Il controllo di legittimità, tuttavia, concerne il rapporto tra motivazione e decisione, non già il rapporto tra prova e decisione; sicchè il ricorso per cassazione che devolva il vizio di motivazione, per essere valutato ammissibile, deve rivolgere le censure nei confronti della motivazione posta a fondamento della decisione, non già nei confronti della valutazione probatoria sottesa, che, in quanto riservata al giudice di merito, è estranea al perimetro cognitivo e valutativo della Corte di Cassazione.
Pertanto, nel rammentare che la Corte di Cassazione è giudice della motivazione, non già della decisione, ed esclusa l'ammissibilità di una rivalutazione del compendio probatorio, va al contrario evidenziato che la sentenza impugnata ha fornito logica e coerente motivazione in ordine alla ricostruzione dei fatti, con argomentazioni prive di illogicità (tantomeno manifeste) e di contraddittorietà.
Le doglianze sono altresì manifestamente infondate, in quanto la sentenza impugnata ha evidenziato che la discordanza tra l'orario impresso sulle immagini (ore 12.00) e quello riferito dalla persona offesa (tra le ore 11.00 e le 11.30) come momento di consumazione del furto, ragionevolmente ascrivibile o ad un ricordo approssimativo della denunciante o a un difetto di taratura dell'apparecchiatura di videoregistrazione, resta comunque assorbito dal riconoscimento dell'imputato quale conducente dell'autovettura a bordo della quale la bicicletta è stata caricata; autovettura già controllata due mesi prima, allorquando il T. era in possesso di un ciclomotore rubato, e notata, nei giorni successivi al fatto in esame, da M.C., allorquando il medesimo odierno ricorrente veniva visto aggirarsi nei parcheggi del Centro Commerciale e nei pressi della rastrelliera delle biciclette con fare sospetto.
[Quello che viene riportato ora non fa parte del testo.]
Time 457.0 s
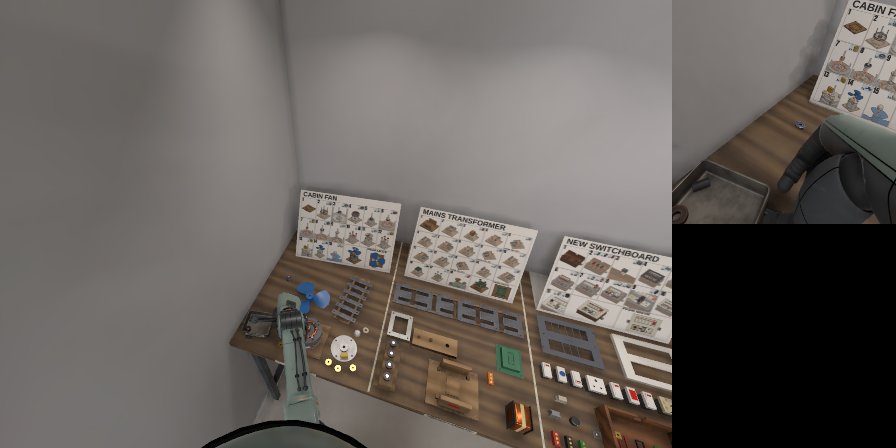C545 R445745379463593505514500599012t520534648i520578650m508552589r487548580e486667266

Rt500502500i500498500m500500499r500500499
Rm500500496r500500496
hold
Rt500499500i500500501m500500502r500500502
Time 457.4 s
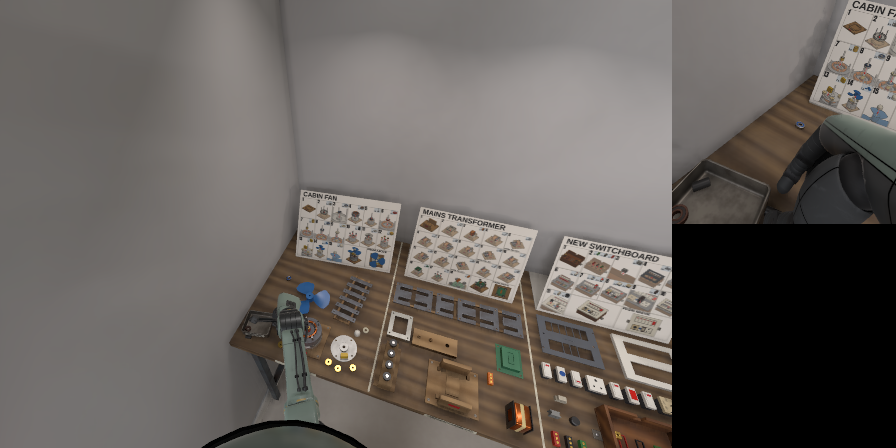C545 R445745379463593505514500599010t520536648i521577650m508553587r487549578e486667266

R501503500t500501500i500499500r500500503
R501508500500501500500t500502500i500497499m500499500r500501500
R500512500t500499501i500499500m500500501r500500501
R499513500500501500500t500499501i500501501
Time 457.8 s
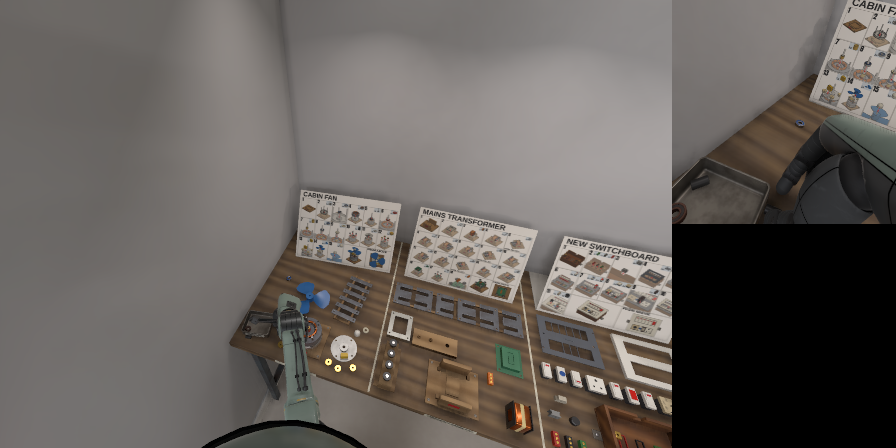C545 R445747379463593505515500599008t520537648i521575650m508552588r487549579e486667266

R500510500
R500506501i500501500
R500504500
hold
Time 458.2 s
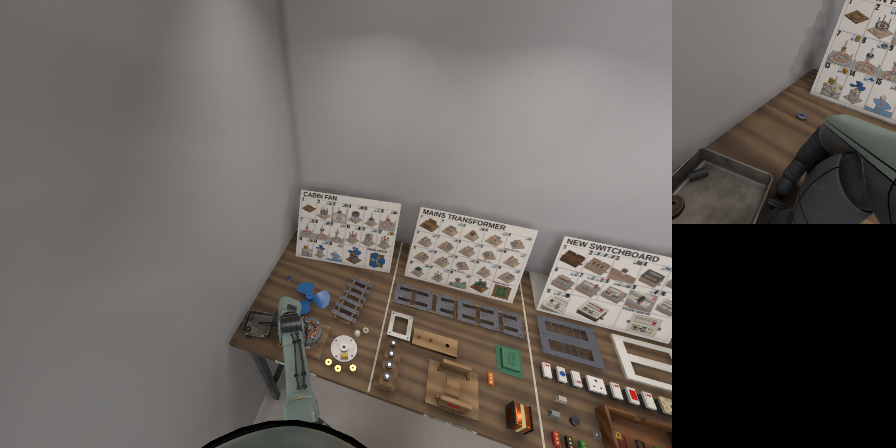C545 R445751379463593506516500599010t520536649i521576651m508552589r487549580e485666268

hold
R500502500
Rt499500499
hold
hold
5. Alla declaratoria di inammissibilità del ricorso consegue la condanna al pagamento delle spese processuali e la corresponsione di una somma di denaro in favore della Cassa delle Ammende, somma che si ritiene equo determinare in Euro 3.000,00.
P.Q.M.
dichiara inammissibile il ricorso e condanna il ricorrente al pagamento delle spese del procedimento e della somma di Euro 3.000,00 in favore della Cassa delle Ammende.
Così deciso in Roma, il 29 gennaio 2020.